We arrived at our hotel and found that one of the two rooms was ready. The other one took about another hour to get ready. By now, the toll of the trip was again showing on the occupants of the clown car. So, I sent the worst looking of the bunch (my youngest boy) to bed, which determined the rest of the sleeping arrangements. My wife, daughter and I waited for the unready room to be readied. By the end of that hour, we were looking an awful lot like extras in a zombie movie.
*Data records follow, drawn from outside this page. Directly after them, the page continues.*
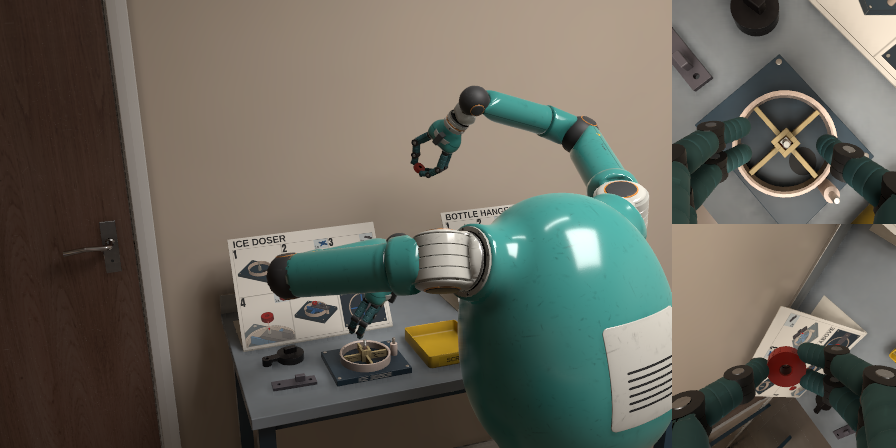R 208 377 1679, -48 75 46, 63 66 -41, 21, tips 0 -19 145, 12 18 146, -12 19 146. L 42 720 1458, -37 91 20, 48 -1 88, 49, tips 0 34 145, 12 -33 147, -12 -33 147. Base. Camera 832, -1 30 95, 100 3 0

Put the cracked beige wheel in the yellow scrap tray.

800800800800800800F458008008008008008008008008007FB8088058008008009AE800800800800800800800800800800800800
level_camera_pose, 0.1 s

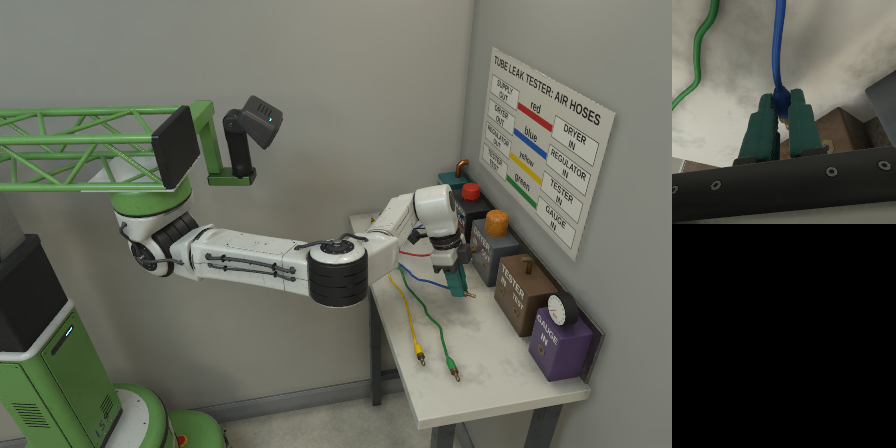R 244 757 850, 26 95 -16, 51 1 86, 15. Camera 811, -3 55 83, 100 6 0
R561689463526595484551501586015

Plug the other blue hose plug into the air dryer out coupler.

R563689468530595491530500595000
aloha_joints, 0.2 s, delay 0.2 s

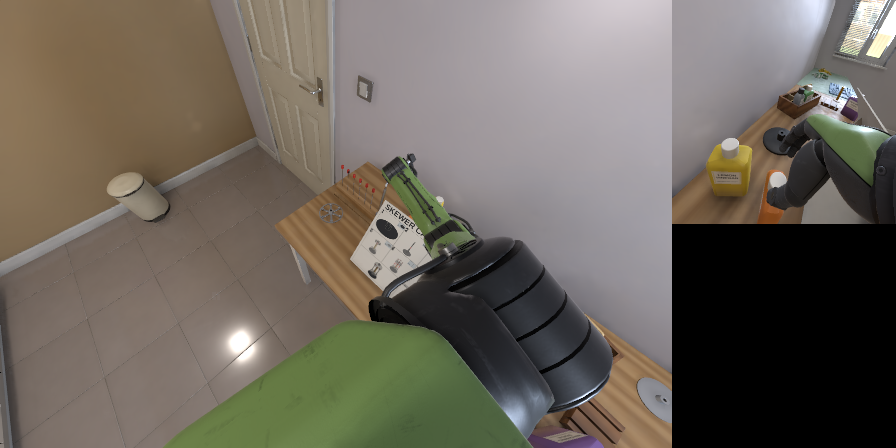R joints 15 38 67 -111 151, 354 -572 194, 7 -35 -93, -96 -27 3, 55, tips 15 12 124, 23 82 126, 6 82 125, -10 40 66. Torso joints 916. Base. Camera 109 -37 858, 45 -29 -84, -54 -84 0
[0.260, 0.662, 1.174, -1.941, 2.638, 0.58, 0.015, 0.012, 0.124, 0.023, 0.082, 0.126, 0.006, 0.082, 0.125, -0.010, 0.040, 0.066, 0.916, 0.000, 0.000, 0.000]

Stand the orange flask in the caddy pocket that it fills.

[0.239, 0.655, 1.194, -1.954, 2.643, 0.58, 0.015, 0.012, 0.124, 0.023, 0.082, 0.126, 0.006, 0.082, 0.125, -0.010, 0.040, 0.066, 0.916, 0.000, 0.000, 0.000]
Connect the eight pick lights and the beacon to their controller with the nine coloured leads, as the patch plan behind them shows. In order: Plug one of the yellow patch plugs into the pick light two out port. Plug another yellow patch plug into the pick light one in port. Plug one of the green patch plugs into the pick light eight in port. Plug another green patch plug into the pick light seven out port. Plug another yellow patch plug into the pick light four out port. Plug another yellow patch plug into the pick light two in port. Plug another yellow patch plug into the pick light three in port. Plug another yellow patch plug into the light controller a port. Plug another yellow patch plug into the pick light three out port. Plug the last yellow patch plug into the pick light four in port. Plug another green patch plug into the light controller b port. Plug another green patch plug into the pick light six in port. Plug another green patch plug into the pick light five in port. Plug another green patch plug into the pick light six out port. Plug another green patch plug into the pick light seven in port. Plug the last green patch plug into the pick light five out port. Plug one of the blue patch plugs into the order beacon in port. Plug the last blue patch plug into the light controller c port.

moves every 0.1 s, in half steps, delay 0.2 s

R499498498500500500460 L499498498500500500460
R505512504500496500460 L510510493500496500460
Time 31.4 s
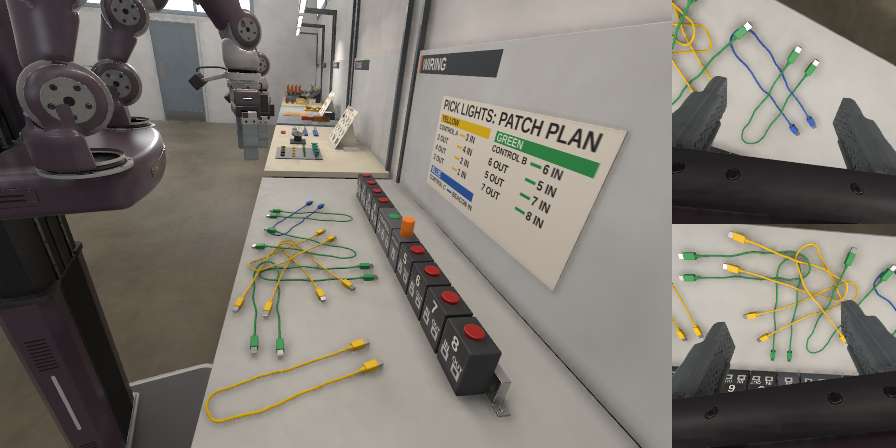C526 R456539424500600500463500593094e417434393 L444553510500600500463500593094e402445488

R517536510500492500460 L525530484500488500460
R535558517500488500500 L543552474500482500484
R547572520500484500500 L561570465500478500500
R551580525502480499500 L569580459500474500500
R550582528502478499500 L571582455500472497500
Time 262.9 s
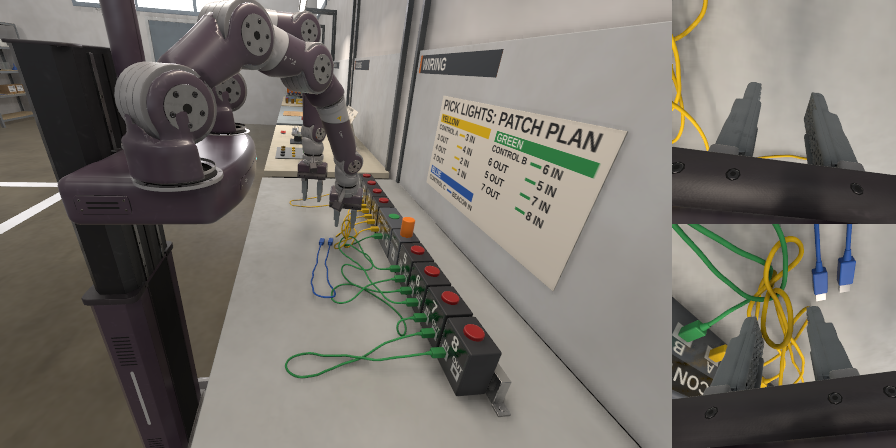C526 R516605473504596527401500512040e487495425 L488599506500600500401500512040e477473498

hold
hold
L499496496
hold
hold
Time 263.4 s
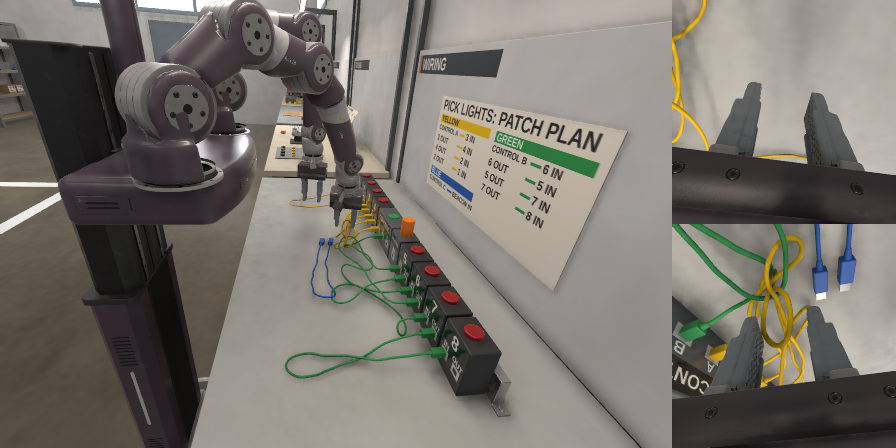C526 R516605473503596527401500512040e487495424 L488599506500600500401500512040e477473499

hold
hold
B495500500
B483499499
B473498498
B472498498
We finally got into the room and collapsed for a few hours of sleep. When I rousted the brood, they emerged looking less like zombie extras. More like apocalypse survivor movie extras. It was an improvement. We wandered down Clifton Hill to make the obligatory viewing of the falls – after doing the obligatory dodging of the traffic to get there. Crosswalks are a real rarity for some reason.  After some picture taking, we waded through the sea of humanity (there were a LOT of people) back toward the hill in search of a restaurant. We had coupons for a fairly decent discount at a fairly nice restaurant, so the kids announced that they wanted to eat at the Hard Rock Café. Sans said discount.

After we ate, I sent the kids off in various directions while my wife and I went in search of a pharmacy. We were able to get an eyewash kit that helped her eye when we got back to the room. We still needed to get her some antibiotic ointment, but this at least relieved the discomfort. None of us stayed up late, we were all back in our rooms by around 10pm. We needed the sleep.